“Crocodiles yawn and dinosaurs probably yawned. It’s this incredibly evolutionarily conserved behaviour, but why is it still with us?” asks Adam Martinac at Neuroscience Research Australia, a not-for-profit medical institution.

To try to solve the mystery of exactly how yawning functions and what effects it has on the body, Martinac and his colleagues recruited 22 healthy adults, equally split between men and women.

All the volunteers were then given an MRI scan while performing four different breathing manoeuvres – normal breathing, yawning, voluntary suppression of a yawn and a forceful deep breath.

When the team members began to analyse the data, they were shocked by the results. Their hypothesis had been that yawning and a forceful deep breath would both prompt the movement of cerebrospinal fluid (CSF), the liquid that fills the brain’s empty spaces and covers its surface, out of the brain.

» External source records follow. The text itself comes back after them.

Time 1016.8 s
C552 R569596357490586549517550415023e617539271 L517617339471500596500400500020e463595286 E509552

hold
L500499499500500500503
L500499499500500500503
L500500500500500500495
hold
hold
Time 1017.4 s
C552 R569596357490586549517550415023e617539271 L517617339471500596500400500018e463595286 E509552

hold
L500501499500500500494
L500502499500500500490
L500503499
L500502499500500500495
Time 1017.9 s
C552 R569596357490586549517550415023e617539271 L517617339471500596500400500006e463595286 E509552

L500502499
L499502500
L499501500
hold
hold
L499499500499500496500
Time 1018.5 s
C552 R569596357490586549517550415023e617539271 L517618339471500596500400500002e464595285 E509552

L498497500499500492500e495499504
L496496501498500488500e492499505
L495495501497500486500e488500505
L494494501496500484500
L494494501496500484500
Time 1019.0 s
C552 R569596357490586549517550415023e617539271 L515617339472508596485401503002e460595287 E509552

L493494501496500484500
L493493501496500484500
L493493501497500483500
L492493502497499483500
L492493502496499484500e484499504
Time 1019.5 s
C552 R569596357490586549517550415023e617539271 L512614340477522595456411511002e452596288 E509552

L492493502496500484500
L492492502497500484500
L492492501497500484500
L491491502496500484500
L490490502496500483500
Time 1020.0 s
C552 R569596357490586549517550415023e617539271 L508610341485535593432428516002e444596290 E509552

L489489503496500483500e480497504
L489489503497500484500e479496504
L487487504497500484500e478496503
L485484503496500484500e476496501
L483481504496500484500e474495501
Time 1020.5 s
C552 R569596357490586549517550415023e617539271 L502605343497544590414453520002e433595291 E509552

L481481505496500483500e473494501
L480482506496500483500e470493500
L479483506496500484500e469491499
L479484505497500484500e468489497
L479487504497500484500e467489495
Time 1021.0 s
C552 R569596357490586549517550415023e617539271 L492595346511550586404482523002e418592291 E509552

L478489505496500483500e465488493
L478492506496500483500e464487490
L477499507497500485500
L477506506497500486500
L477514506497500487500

“But the yawn was triggering a movement of the CSF in the opposite direction than during a deep breath,” Martinac says. “And we’re just sitting there like, whoa, we definitely didn’t expect that.”

More specifically, they found that CSF and venous blood flow became strongly directionally coupled during yawning, often moving together away from the brain and towards the spinal column. This suggests a distinct reorganisation of neurofluid dynamics compared with deep breathing, when CSF and venous blood flows typically move in opposing directions, with venous blood flowing out of the brain while CSF flows in.

The exact mechanism for how the CSF is moved out of the brain during a yawn is still unclear, along with how much CSF is moved – though it is estimated to be just a few millilitres per yawn, says Martinac. He hopes to quantify volume as part of the next stage of the research.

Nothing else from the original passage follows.